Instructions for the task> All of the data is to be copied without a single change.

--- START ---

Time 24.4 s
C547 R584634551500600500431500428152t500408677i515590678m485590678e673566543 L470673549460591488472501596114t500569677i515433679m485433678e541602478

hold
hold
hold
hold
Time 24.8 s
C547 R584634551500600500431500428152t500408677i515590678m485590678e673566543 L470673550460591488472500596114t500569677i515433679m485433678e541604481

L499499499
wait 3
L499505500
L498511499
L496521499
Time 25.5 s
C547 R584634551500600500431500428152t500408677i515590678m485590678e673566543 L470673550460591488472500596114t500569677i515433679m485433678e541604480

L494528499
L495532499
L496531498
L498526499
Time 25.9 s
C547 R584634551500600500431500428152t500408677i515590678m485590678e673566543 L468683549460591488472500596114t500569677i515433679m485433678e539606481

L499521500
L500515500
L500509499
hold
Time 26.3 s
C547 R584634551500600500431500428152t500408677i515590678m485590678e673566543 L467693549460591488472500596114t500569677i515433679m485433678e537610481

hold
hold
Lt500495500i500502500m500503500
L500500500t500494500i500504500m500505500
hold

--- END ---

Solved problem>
Time 24.4 s
C547 R584634551500600500431500428152t500408677i515590678m485590678e673566543 L470673549460591488472501596114t500569677i515433679m485433678e541602478

hold
hold
hold
hold
Time 24.8 s
C547 R584634551500600500431500428152t500408677i515590678m485590678e673566543 L470673550460591488472500596114t500569677i515433679m485433678e541604481

L499499499
wait 3
L499505500
L498511499
L496521499
Time 25.5 s
C547 R584634551500600500431500428152t500408677i515590678m485590678e673566543 L470673550460591488472500596114t500569677i515433679m485433678e541604480

L494528499
L495532499
L496531498
L498526499
Time 25.9 s
C547 R584634551500600500431500428152t500408677i515590678m485590678e673566543 L468683549460591488472500596114t500569677i515433679m485433678e539606481

L499521500
L500515500
L500509499
hold
Time 26.3 s
C547 R584634551500600500431500428152t500408677i515590678m485590678e673566543 L467693549460591488472500596114t500569677i515433679m485433678e537610481

hold
hold
Lt500495500i500502500m500503500
L500500500t500494500i500504500m500505500
hold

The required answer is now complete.